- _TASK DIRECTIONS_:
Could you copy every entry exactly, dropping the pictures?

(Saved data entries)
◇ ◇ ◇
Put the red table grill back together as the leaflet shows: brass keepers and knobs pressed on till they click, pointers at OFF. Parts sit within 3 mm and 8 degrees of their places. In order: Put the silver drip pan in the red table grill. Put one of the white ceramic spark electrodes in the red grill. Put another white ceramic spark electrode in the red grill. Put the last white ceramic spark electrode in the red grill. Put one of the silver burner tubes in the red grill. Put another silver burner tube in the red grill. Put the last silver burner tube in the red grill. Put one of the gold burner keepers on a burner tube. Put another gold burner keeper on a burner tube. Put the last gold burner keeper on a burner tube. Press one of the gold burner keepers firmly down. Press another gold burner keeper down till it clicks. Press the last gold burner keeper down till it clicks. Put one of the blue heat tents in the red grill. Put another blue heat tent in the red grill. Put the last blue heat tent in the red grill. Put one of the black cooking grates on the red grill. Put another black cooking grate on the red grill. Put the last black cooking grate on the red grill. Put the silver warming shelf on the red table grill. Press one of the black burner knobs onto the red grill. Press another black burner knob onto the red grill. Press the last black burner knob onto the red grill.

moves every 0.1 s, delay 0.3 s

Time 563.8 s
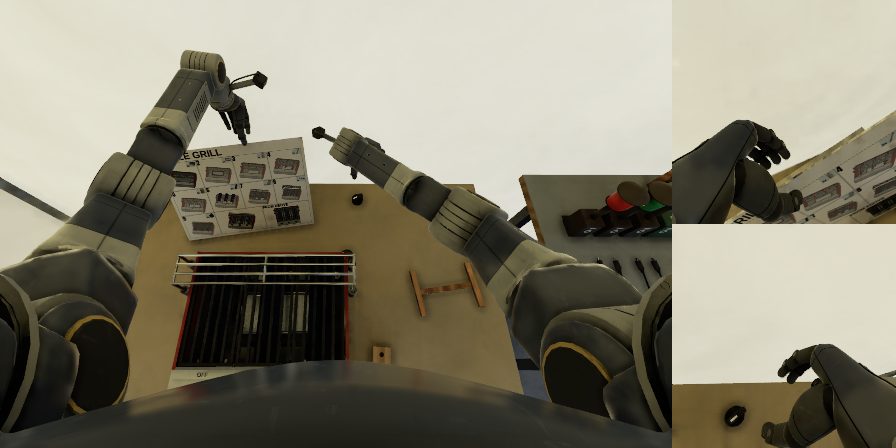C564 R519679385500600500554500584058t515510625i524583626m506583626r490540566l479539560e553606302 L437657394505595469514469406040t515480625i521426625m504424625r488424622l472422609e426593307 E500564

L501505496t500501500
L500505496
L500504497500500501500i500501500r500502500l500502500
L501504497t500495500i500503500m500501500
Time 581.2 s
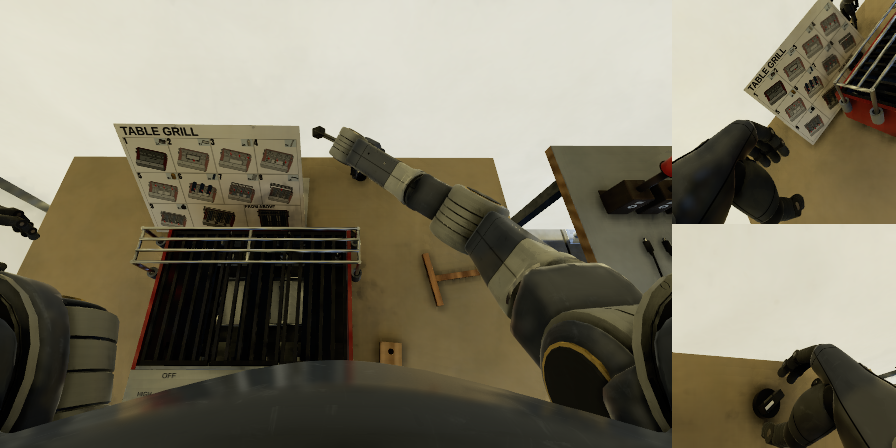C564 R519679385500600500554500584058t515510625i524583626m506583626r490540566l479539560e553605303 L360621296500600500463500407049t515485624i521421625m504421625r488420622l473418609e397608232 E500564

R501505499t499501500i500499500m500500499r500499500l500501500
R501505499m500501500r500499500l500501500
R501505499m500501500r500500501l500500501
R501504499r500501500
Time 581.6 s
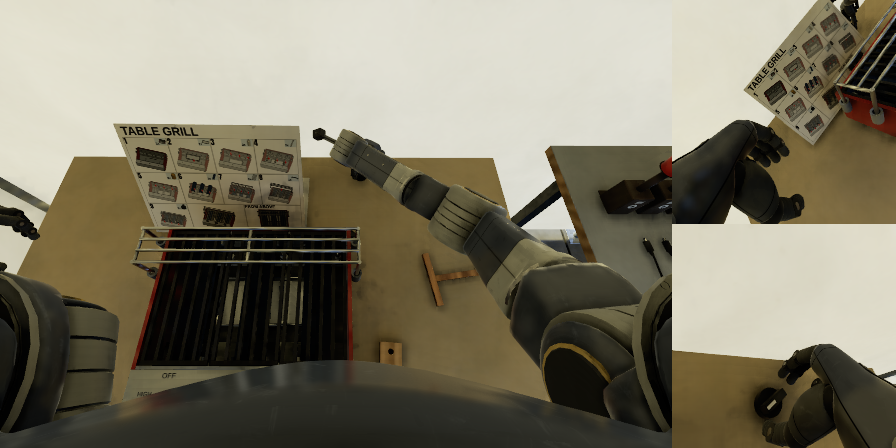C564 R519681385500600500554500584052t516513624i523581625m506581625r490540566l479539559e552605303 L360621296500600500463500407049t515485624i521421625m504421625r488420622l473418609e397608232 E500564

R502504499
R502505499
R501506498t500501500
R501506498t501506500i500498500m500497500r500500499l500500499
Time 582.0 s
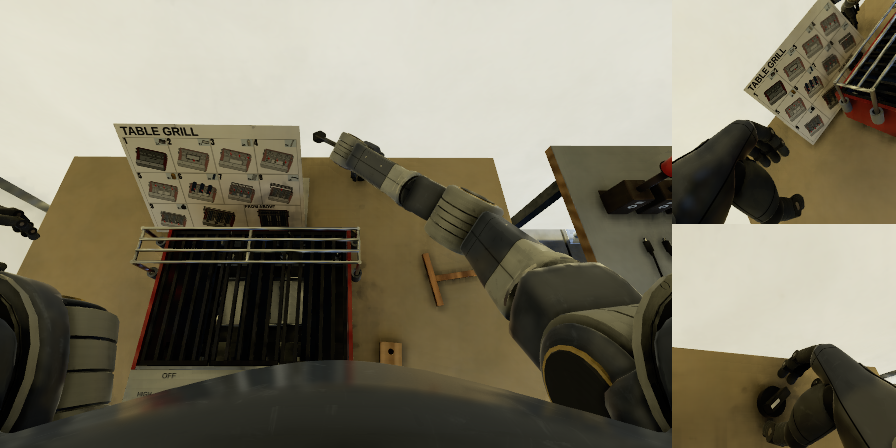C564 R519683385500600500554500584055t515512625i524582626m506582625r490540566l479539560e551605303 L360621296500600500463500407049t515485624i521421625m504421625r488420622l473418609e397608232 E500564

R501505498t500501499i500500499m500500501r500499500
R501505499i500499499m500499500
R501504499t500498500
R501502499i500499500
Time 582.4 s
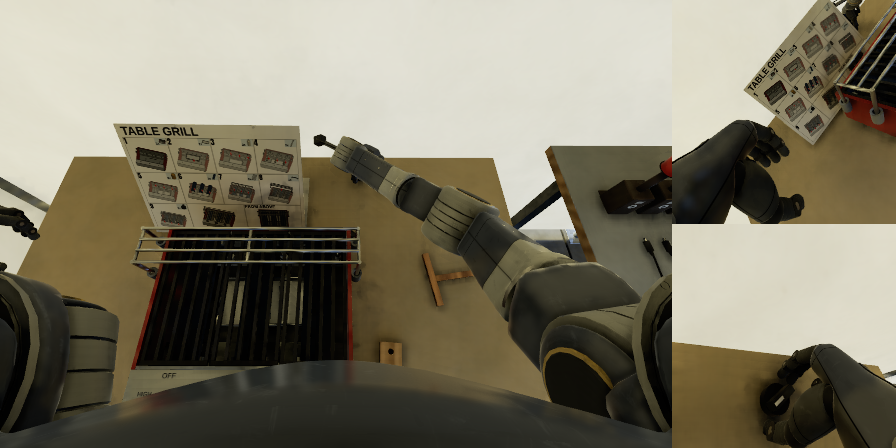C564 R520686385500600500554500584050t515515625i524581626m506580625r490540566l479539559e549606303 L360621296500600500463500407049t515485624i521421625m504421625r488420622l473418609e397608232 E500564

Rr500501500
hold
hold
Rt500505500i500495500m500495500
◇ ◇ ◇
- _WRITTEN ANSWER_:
Put the red table grill back together as the leaflet shows: brass keepers and knobs pressed on till they click, pointers at OFF. Parts sit within 3 mm and 8 degrees of their places. In order: Put the silver drip pan in the red table grill. Put one of the white ceramic spark electrodes in the red grill. Put another white ceramic spark electrode in the red grill. Put the last white ceramic spark electrode in the red grill. Put one of the silver burner tubes in the red grill. Put another silver burner tube in the red grill. Put the last silver burner tube in the red grill. Put one of the gold burner keepers on a burner tube. Put another gold burner keeper on a burner tube. Put the last gold burner keeper on a burner tube. Press one of the gold burner keepers firmly down. Press another gold burner keeper down till it clicks. Press the last gold burner keeper down till it clicks. Put one of the blue heat tents in the red grill. Put another blue heat tent in the red grill. Put the last blue heat tent in the red grill. Put one of the black cooking grates on the red grill. Put another black cooking grate on the red grill. Put the last black cooking grate on the red grill. Put the silver warming shelf on the red table grill. Press one of the black burner knobs onto the red grill. Press another black burner knob onto the red grill. Press the last black burner knob onto the red grill.

moves every 0.1 s, delay 0.3 s

Time 563.8 s
C564 R519679385500600500554500584058t515510625i524583626m506583626r490540566l479539560e553606302 L437657394505595469514469406040t515480625i521426625m504424625r488424622l472422609e426593307 E500564

L501505496t500501500
L500505496
L500504497500500501500i500501500r500502500l500502500
L501504497t500495500i500503500m500501500
Time 581.2 s
C564 R519679385500600500554500584058t515510625i524583626m506583626r490540566l479539560e553605303 L360621296500600500463500407049t515485624i521421625m504421625r488420622l473418609e397608232 E500564

R501505499t499501500i500499500m500500499r500499500l500501500
R501505499m500501500r500499500l500501500
R501505499m500501500r500500501l500500501
R501504499r500501500
Time 581.6 s
C564 R519681385500600500554500584052t516513624i523581625m506581625r490540566l479539559e552605303 L360621296500600500463500407049t515485624i521421625m504421625r488420622l473418609e397608232 E500564

R502504499
R502505499
R501506498t500501500
R501506498t501506500i500498500m500497500r500500499l500500499
Time 582.0 s
C564 R519683385500600500554500584055t515512625i524582626m506582625r490540566l479539560e551605303 L360621296500600500463500407049t515485624i521421625m504421625r488420622l473418609e397608232 E500564

R501505498t500501499i500500499m500500501r500499500
R501505499i500499499m500499500
R501504499t500498500
R501502499i500499500
Time 582.4 s
C564 R520686385500600500554500584050t515515625i524581626m506580625r490540566l479539559e549606303 L360621296500600500463500407049t515485624i521421625m504421625r488420622l473418609e397608232 E500564

Rr500501500
hold
hold
Rt500505500i500495500m500495500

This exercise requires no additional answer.